Marketing has largely been targeted to the median customer – not much differentiation being done in targeting different customers. Median Targeting (or Marketing) works very well in politics – where every voter has the same power (a single vote). But in marketing, the same approach does not necessarily deliver the right returns – since the Best Customers can deliver many times the value of the median customer.
The table below highlights the differences between customer segments and shows the importance in revenue (and consequently, profits) of the top 20% – the Best Customers. Loyalty is the keyword and Velvet Rope Marketing fosters exactly that.
Customer Lifetime Value (CLV) helps separate customers into the three buckets. As should be obvious by now, CLV distribution is not a bell curve (normal distribution) but one with an exponential decay, as this image from a Zodiac and Infotrust Webinar shows:
Best Customers constitute the “head”, with the bottom 50% constituting the “long tail.” Yet, most marketers are obsessed with the Median Marketing approach. For one, it is easy to do. Offers for all, campaigns for all, same website for all, same app experience for all, churn reduction for all, and so on. It is communism applied to marketing!

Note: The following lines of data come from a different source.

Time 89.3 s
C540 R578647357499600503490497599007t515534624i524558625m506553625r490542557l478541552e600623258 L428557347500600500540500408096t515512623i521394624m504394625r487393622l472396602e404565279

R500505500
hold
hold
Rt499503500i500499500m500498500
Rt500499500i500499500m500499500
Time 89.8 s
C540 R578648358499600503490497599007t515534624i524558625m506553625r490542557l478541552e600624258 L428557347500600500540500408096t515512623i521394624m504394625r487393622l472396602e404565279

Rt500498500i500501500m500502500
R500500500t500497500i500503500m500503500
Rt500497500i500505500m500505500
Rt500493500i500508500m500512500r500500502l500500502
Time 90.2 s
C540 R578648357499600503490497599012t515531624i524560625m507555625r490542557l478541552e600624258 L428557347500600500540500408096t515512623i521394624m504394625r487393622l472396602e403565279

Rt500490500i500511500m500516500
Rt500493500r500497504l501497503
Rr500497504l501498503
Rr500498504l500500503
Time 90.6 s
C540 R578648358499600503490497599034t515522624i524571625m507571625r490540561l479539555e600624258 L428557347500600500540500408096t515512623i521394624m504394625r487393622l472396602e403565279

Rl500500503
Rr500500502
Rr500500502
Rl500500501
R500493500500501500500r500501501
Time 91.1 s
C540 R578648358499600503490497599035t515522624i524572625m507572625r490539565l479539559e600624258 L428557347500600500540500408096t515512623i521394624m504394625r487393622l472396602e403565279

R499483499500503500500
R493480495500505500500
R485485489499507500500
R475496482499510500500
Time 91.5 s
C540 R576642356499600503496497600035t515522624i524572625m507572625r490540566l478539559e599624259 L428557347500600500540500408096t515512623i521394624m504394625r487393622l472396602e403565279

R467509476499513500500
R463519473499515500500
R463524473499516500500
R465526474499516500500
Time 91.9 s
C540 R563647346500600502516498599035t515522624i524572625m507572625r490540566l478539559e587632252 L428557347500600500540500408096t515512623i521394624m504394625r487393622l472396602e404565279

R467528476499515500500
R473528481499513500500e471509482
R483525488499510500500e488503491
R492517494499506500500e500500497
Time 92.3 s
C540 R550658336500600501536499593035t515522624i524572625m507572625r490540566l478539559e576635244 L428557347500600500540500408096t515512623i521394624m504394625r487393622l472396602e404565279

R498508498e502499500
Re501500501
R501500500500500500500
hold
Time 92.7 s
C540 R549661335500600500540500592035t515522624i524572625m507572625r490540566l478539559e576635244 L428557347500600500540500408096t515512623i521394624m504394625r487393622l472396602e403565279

What smart marketers do is to think capitalism. There is inequality – and that’s a good thing. In an economy, what matters is not the quantum of inequality but the income of the poorest. Being poor in a rich country can still deliver a decent lifestyle. In marketing, what matters is the spends and profits from the Best Customers. Their CLV is what should be maximised. This is what Velvet Rope Marketing does. It is capitalism applied to marketing.